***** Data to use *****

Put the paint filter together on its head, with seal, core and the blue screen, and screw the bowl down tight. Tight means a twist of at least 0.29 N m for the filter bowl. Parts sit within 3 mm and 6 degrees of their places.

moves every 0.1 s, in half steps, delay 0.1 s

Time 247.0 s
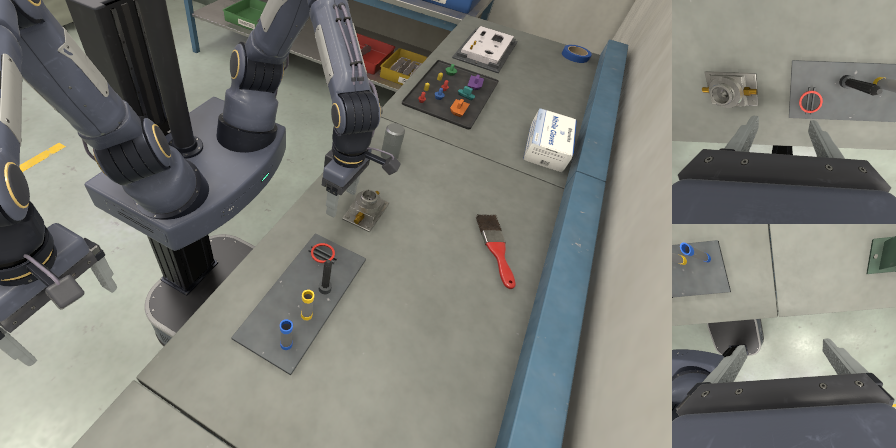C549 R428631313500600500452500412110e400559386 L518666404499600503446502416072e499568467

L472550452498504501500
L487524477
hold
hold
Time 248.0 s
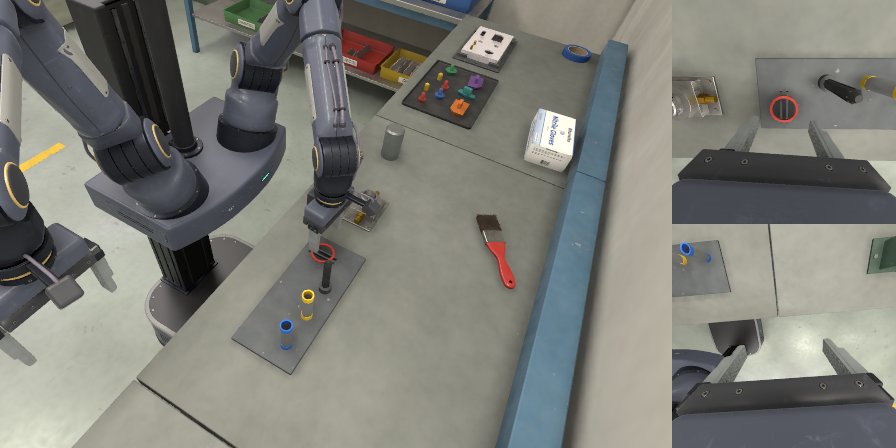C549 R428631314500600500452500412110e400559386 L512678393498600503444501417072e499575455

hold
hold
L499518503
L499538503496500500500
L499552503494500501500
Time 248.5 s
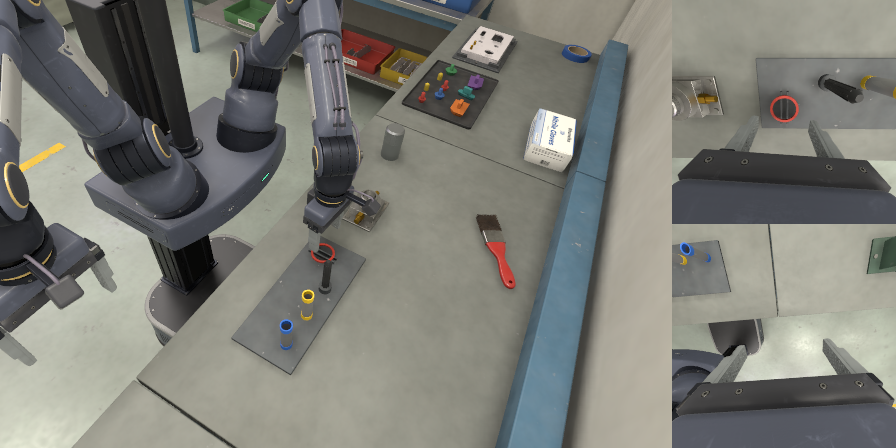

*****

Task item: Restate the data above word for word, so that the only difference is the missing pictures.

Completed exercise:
Put the paint filter together on its head, with seal, core and the blue screen, and screw the bowl down tight. Tight means a twist of at least 0.29 N m for the filter bowl. Parts sit within 3 mm and 6 degrees of their places.

moves every 0.1 s, in half steps, delay 0.1 s

Time 247.0 s
C549 R428631313500600500452500412110e400559386 L518666404499600503446502416072e499568467

L472550452498504501500
L487524477
hold
hold
Time 248.0 s
C549 R428631314500600500452500412110e400559386 L512678393498600503444501417072e499575455

hold
hold
L499518503
L499538503496500500500
L499552503494500501500
Time 248.5 s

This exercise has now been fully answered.